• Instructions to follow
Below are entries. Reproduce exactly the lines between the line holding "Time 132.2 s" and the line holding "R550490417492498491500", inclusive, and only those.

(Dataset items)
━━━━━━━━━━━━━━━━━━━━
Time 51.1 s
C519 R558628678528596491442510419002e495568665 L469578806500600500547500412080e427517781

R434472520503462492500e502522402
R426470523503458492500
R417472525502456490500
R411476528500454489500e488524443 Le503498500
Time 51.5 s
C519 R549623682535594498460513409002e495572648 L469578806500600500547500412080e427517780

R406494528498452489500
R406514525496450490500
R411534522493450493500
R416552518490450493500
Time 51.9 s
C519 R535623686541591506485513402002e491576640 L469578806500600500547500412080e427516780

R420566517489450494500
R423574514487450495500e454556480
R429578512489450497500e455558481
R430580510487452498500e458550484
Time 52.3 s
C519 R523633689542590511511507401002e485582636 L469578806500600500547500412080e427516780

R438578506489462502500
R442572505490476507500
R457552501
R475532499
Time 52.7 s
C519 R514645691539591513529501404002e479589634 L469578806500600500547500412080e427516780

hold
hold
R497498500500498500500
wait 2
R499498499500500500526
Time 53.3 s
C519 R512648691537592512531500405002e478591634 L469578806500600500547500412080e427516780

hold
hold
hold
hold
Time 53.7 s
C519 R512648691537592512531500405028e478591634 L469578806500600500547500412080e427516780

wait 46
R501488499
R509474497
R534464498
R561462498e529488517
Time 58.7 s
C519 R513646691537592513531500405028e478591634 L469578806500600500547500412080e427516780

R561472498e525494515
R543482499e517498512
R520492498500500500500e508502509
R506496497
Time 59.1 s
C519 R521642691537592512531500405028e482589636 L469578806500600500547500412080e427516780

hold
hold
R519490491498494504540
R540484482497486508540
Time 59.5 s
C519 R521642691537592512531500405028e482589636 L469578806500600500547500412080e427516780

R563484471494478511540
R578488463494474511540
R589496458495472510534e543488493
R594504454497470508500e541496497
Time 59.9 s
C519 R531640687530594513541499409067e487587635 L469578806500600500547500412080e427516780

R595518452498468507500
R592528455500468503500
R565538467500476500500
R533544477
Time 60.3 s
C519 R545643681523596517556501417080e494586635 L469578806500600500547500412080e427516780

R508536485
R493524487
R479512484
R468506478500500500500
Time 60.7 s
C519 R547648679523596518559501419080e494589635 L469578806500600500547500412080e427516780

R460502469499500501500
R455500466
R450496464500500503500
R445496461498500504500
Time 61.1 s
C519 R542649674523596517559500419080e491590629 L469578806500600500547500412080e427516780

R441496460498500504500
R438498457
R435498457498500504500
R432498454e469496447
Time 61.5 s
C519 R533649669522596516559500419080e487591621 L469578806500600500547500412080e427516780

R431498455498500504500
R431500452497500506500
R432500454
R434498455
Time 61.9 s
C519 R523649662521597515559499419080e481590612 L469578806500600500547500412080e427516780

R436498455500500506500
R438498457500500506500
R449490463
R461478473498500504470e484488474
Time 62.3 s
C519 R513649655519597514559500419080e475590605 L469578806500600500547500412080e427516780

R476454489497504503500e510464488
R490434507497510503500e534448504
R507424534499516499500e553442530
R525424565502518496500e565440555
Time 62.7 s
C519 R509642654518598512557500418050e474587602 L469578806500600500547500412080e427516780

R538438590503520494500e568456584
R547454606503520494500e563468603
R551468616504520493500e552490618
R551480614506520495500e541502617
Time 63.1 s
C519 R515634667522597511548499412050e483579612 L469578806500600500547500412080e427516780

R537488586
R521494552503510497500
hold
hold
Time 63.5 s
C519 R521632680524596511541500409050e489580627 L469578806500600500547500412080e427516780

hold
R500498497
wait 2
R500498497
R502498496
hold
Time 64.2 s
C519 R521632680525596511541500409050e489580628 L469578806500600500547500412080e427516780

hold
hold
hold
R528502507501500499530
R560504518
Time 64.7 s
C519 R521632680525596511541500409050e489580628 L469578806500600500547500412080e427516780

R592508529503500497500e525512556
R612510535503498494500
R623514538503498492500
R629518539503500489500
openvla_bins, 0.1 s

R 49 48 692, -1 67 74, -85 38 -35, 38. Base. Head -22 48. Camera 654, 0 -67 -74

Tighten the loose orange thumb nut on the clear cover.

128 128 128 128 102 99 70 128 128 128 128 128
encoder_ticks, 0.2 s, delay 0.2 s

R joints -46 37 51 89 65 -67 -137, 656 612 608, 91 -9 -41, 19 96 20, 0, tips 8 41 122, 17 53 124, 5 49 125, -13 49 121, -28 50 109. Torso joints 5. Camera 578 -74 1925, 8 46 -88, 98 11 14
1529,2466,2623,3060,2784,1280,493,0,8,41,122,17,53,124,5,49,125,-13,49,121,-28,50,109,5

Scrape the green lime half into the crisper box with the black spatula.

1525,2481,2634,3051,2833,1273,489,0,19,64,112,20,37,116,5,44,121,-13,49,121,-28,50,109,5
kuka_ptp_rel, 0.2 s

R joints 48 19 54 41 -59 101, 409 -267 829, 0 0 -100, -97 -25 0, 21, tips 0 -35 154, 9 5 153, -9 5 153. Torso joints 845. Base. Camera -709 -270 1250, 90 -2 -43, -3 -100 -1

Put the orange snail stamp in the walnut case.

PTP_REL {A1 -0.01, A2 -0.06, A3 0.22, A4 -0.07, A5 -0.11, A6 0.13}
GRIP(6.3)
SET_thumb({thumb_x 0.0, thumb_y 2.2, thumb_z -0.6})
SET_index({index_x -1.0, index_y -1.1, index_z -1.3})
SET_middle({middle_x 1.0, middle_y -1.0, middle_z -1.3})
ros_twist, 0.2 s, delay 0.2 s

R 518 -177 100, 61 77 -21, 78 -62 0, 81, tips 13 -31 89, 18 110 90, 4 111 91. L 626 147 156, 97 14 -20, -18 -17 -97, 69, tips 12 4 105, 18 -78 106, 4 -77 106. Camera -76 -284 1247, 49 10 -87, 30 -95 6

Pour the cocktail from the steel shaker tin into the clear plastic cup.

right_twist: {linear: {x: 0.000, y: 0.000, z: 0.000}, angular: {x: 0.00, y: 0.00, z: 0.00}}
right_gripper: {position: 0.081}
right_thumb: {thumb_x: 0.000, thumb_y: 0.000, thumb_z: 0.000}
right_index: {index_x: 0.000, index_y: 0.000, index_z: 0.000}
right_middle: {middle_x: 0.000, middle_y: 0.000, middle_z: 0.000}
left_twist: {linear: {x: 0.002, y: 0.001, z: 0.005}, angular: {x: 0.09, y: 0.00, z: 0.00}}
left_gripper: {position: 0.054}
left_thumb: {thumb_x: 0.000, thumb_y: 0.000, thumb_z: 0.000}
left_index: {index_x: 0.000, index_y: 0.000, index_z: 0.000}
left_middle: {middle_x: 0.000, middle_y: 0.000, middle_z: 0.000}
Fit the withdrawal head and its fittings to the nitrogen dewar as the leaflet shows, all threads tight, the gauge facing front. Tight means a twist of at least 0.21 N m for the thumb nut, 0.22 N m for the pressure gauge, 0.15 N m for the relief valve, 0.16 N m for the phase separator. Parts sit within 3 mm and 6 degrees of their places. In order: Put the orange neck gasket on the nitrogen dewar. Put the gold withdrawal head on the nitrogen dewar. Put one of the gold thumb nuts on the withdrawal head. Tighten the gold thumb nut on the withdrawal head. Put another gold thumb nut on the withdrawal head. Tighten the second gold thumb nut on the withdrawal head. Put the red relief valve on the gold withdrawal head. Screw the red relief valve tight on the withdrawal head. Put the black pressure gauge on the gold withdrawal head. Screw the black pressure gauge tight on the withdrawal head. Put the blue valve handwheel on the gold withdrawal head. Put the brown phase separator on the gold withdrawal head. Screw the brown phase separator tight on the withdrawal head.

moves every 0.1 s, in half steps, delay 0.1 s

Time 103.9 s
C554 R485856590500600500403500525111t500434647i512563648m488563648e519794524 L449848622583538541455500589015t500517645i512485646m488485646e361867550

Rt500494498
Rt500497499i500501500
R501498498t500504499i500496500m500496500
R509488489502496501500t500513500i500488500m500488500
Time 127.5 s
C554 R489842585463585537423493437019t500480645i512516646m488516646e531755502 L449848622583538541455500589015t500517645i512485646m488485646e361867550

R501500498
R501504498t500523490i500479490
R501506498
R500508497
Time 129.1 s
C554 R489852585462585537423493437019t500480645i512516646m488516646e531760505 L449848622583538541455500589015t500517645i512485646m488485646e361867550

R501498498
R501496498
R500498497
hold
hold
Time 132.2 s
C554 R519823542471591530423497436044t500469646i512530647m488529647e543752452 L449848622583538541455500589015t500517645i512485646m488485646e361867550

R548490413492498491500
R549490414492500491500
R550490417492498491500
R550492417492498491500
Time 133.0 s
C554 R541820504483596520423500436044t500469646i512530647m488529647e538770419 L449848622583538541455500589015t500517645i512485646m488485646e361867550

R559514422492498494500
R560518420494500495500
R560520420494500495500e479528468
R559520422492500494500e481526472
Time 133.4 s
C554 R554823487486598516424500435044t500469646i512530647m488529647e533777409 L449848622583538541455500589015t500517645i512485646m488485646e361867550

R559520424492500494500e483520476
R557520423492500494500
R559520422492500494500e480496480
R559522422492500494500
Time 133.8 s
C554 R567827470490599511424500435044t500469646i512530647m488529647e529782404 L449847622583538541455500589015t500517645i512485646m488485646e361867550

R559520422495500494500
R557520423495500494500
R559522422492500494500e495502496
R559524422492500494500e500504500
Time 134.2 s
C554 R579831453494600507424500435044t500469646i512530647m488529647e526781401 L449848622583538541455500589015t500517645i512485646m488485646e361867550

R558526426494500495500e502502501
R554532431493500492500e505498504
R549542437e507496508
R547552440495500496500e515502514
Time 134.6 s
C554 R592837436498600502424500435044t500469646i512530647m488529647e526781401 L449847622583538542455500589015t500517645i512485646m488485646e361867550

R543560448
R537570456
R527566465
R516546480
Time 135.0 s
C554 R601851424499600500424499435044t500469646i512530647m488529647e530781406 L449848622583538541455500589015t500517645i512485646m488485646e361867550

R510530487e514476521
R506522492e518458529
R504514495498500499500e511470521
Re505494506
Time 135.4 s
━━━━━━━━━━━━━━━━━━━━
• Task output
Time 132.2 s
C554 R519823542471591530423497436044t500469646i512530647m488529647e543752452 L449848622583538541455500589015t500517645i512485646m488485646e361867550

R548490413492498491500
R549490414492500491500
R550490417492498491500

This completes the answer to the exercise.